The Law Society Council finally passed new conflict and confidentiality rules last week - some four years after the process of re-writing the rulebook began.
Key changes include the introduction of a definition of conflict. Firms will be permitted with client consent to act for two or more clients who are competing bidders in a private auction or an insolvency, while information barriers - or 'Chinese walls' - will also be permitted in limited circumstances.
Andrew Holroyd, chairman of the Society's standards board, told the council: 'The problem is that [until now] we have not provided a framework for the increasingly complicated legal marketplace - we have not provided a proper framework for the larger firms to manage difficult situations, nor for small firms. This will help us all.
'[The changes] will be of benefit to clients. They will be able to waive full confidentiality rights for the benefit of carrying on and instructing the solicitor of their choice.'
Mr Holroyd added that the new rules would have successfully dealt with the recent Freshfields Bruckhaus Deringer case, where the City firm was blocked by the Court of Appeal from acting for Philip Green on his £9 billion bid for former client Marks & Spencer.

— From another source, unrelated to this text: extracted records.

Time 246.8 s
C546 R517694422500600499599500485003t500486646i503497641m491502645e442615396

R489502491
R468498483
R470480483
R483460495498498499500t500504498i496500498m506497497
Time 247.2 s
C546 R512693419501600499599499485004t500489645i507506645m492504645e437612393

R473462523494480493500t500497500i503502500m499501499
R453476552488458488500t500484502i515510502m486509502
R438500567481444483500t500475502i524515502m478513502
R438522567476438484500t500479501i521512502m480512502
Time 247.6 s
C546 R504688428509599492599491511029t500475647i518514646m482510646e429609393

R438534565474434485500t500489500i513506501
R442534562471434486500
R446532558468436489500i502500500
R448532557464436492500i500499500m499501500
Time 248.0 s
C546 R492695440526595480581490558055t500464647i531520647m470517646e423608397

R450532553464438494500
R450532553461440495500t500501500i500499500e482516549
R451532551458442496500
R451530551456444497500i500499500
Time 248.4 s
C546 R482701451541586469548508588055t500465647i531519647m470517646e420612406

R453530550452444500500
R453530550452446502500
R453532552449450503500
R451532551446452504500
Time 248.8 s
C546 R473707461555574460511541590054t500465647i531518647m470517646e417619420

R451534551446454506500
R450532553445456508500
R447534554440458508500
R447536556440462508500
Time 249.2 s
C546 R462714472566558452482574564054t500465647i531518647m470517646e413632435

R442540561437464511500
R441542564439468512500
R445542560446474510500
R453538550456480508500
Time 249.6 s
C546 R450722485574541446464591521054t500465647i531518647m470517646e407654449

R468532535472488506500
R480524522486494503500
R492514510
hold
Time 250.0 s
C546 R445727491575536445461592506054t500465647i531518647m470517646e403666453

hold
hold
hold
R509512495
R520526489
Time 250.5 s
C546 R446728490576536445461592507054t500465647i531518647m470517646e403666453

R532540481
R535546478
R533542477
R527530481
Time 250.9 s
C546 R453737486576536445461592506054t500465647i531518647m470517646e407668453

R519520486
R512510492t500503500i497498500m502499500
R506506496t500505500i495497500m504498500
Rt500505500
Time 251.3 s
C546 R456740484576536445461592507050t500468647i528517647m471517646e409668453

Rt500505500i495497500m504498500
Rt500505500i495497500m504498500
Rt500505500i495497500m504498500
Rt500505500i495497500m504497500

The new rules, which require the approval of the Master of the Rolls, were brought in amid criticism that City firms were widely flouting the old rules, which were seen as difficult to enforce.
The old rules had also been attacked for lacking clarity and for being very difficult for larger firms to comply with.
Meanwhile, an amendment - put forward by Helen Cousins, a member of the Society's criminal law committee - introducing a presumption of a conflict of interest in criminal matters when representing more than one client in the same proceedings also got the go-ahead.
This presumption will only be rebutted if the solicitor can show that special circumstances apply and these circumstances have been noted on the file.